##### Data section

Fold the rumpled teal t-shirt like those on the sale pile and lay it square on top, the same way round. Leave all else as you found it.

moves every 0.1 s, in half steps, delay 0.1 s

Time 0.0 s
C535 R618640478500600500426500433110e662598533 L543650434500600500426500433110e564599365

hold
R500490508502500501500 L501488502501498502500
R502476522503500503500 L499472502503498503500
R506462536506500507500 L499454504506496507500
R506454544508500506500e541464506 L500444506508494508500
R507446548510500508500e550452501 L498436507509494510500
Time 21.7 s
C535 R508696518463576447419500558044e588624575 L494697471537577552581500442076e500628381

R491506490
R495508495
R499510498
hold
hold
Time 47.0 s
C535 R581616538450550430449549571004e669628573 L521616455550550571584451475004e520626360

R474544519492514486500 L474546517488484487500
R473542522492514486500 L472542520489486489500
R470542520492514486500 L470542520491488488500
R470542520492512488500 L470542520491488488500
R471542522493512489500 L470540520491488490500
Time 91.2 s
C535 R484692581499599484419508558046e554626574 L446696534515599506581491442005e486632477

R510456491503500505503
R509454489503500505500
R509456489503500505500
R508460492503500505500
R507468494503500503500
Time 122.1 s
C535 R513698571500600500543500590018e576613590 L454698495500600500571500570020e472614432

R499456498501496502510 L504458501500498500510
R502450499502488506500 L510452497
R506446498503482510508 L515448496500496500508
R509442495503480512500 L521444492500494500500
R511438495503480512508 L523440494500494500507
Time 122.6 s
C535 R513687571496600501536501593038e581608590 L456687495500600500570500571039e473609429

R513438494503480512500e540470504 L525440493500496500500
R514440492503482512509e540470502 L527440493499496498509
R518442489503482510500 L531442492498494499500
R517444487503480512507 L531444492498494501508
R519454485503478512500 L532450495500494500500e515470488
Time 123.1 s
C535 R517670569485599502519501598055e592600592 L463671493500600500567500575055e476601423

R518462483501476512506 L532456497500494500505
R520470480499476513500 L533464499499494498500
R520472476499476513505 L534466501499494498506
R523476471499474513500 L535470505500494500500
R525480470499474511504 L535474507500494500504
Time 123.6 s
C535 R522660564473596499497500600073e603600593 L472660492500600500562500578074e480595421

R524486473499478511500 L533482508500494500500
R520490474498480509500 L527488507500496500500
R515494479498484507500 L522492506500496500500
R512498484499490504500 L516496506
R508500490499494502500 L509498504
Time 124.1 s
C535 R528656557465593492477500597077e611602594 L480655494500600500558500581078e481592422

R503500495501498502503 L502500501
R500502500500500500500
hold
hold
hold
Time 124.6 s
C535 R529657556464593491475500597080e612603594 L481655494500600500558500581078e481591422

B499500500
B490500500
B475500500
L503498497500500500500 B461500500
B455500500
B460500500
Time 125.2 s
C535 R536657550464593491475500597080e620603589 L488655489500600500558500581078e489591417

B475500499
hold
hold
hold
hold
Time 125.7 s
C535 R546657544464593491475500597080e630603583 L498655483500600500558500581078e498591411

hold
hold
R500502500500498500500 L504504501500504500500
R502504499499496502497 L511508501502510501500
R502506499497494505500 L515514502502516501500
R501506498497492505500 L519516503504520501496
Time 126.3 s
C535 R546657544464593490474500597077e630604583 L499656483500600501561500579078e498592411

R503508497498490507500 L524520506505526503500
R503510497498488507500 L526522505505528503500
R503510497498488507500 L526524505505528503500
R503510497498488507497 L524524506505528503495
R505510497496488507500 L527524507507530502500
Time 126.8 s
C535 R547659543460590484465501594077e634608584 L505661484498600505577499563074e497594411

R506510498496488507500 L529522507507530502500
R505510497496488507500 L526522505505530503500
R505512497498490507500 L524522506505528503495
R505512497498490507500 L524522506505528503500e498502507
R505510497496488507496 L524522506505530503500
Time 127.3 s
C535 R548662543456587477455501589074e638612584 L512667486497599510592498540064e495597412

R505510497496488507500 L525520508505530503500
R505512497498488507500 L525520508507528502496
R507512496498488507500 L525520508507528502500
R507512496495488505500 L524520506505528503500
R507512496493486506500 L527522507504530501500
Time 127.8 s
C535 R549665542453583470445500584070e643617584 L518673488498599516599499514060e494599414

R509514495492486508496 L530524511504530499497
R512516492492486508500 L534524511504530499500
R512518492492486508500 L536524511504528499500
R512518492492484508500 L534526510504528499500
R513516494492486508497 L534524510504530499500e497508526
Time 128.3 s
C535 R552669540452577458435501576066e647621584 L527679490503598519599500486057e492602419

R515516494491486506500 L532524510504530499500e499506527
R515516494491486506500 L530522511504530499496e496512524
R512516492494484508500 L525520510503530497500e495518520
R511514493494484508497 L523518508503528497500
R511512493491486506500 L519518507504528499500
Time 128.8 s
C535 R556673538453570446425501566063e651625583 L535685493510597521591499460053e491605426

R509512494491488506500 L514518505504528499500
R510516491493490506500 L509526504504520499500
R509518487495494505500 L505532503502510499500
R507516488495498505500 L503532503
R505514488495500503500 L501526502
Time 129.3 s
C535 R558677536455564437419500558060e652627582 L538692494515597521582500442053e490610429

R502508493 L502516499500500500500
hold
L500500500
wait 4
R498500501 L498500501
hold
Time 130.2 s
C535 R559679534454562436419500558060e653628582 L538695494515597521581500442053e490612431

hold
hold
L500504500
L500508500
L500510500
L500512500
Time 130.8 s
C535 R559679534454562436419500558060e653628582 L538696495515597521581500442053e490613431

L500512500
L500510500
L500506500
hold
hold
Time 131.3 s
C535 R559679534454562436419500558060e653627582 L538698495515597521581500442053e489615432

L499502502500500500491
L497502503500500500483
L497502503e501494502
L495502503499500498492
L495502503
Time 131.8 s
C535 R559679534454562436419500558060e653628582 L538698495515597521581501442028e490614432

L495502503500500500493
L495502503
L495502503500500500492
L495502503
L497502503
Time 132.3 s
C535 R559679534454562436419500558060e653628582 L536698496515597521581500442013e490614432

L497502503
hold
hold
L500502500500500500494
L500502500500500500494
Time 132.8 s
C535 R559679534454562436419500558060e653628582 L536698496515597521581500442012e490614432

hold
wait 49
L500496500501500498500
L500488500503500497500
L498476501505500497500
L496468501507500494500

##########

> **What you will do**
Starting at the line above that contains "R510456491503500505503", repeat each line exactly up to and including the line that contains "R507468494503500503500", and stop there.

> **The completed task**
R510456491503500505503
R509454489503500505500
R509456489503500505500
R508460492503500505500
R507468494503500503500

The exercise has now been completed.